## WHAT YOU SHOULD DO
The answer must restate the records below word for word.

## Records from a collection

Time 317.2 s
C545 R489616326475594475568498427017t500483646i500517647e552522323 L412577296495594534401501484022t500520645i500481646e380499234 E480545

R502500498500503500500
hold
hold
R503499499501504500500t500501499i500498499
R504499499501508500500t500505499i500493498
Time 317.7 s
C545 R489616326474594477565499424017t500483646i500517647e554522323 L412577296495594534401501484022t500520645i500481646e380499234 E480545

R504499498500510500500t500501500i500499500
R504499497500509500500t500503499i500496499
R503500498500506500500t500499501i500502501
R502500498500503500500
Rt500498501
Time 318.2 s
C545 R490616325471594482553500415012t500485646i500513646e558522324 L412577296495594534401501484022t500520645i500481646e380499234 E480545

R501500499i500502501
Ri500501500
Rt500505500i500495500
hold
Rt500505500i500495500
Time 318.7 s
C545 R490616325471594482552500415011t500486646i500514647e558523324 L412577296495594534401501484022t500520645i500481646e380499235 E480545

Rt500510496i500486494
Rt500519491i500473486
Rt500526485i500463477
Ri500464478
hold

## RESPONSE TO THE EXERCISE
Time 317.2 s
C545 R489616326475594475568498427017t500483646i500517647e552522323 L412577296495594534401501484022t500520645i500481646e380499234 E480545

R502500498500503500500
hold
hold
R503499499501504500500t500501499i500498499
R504499499501508500500t500505499i500493498
Time 317.7 s
C545 R489616326474594477565499424017t500483646i500517647e554522323 L412577296495594534401501484022t500520645i500481646e380499234 E480545

R504499498500510500500t500501500i500499500
R504499497500509500500t500503499i500496499
R503500498500506500500t500499501i500502501
R502500498500503500500
Rt500498501
Time 318.2 s
C545 R490616325471594482553500415012t500485646i500513646e558522324 L412577296495594534401501484022t500520645i500481646e380499234 E480545

R501500499i500502501
Ri500501500
Rt500505500i500495500
hold
Rt500505500i500495500
Time 318.7 s
C545 R490616325471594482552500415011t500486646i500514647e558523324 L412577296495594534401501484022t500520645i500481646e380499235 E480545

Rt500510496i500486494
Rt500519491i500473486
Rt500526485i500463477
Ri500464478
hold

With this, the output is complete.